Related to 2 centripetal acceleration problems

1. What is centripetal acceleration?

Centripetal acceleration is the acceleration that an object experiences as it moves along a curved path. It is always directed towards the center of the circular path and is responsible for keeping the object in its circular motion.

2. How do you calculate centripetal acceleration?

Centripetal acceleration can be calculated using the formula a = v²/r, where a is the centripetal acceleration, v is the linear velocity of the object, and r is the radius of the circular path.

3. What is the difference between centripetal and centrifugal force?

Centripetal force is the force that acts towards the center of the circular path, while centrifugal force is the perceived outward force experienced by an object in circular motion. Centrifugal force is not a real force, but rather a result of the object's inertia.

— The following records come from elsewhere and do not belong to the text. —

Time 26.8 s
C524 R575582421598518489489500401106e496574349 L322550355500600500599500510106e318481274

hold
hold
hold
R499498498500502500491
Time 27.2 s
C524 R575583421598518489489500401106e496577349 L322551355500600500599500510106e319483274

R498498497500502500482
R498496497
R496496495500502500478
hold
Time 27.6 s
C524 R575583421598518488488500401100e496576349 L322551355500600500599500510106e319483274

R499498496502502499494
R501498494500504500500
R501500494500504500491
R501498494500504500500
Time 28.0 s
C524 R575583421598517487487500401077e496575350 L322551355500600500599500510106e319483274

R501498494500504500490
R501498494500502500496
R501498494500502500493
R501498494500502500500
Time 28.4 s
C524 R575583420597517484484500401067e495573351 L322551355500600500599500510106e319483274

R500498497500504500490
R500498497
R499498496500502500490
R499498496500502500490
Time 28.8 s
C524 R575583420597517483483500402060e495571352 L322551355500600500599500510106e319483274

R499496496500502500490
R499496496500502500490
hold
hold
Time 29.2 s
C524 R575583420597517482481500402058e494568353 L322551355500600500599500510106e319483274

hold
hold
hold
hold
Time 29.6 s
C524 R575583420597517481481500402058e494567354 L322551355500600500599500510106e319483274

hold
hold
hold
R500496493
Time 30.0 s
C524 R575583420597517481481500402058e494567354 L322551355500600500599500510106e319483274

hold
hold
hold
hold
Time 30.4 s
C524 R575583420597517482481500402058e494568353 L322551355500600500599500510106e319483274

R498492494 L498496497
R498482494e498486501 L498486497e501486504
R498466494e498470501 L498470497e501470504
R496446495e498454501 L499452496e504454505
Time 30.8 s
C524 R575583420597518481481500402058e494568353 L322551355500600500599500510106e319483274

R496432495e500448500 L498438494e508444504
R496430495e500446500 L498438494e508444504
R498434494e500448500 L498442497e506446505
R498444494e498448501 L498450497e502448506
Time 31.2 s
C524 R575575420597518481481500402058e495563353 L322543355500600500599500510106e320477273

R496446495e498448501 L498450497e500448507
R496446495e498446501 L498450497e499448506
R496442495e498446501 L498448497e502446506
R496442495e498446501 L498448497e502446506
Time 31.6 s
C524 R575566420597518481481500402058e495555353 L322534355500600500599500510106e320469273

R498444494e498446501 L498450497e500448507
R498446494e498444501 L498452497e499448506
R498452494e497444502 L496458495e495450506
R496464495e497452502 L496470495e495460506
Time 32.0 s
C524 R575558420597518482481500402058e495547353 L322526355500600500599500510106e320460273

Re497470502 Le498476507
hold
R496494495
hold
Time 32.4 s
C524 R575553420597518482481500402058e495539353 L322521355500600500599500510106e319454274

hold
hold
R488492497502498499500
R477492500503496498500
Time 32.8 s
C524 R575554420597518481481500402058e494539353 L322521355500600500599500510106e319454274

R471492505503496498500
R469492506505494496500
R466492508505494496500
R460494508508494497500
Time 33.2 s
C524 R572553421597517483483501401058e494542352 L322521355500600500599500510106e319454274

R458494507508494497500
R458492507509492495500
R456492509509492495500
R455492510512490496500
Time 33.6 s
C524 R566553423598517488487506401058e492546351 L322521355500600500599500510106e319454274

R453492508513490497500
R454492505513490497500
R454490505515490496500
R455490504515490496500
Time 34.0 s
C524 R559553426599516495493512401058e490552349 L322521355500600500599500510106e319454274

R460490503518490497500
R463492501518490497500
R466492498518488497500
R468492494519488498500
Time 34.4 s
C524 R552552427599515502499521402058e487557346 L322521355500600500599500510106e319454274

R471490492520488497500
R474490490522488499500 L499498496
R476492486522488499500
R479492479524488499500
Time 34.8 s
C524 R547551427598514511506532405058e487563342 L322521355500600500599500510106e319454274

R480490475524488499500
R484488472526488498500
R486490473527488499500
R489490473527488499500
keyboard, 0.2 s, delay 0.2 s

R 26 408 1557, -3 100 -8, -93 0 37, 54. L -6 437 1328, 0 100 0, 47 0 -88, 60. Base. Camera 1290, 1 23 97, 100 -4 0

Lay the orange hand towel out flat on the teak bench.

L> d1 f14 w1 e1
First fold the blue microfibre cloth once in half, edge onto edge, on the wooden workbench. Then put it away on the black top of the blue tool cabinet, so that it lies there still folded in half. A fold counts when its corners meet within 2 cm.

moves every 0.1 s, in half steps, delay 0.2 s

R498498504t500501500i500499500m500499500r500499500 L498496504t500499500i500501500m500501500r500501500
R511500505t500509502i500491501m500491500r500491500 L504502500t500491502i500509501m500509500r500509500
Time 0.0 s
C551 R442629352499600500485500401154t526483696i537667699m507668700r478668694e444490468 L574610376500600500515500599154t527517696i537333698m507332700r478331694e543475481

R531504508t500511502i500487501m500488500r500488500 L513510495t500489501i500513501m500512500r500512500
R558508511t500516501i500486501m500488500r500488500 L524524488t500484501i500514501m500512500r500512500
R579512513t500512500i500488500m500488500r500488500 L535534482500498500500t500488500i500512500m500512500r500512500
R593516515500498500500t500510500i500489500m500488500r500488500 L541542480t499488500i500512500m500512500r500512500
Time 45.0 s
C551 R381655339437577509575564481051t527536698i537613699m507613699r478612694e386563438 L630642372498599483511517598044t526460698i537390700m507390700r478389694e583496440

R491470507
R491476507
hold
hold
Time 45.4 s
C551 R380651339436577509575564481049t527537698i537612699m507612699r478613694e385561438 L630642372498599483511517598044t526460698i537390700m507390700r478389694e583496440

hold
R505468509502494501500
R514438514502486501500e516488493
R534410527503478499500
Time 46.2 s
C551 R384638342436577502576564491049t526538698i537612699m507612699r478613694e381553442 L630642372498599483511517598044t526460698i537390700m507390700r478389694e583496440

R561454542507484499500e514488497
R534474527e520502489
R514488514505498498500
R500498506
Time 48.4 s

4. Can centripetal acceleration change?

Yes, centripetal acceleration can change if the linear velocity or radius of the circular path changes. It is directly proportional to the square of the velocity and inversely proportional to the radius, so any changes in these values will result in a change in centripetal acceleration.

5. What are some real-life examples of centripetal acceleration?

Some real-life examples of centripetal acceleration include a car going around a curve, a spinning top, a roller coaster, and the rotation of planets around the sun. Essentially, any object that moves along a curved path experiences centripetal acceleration.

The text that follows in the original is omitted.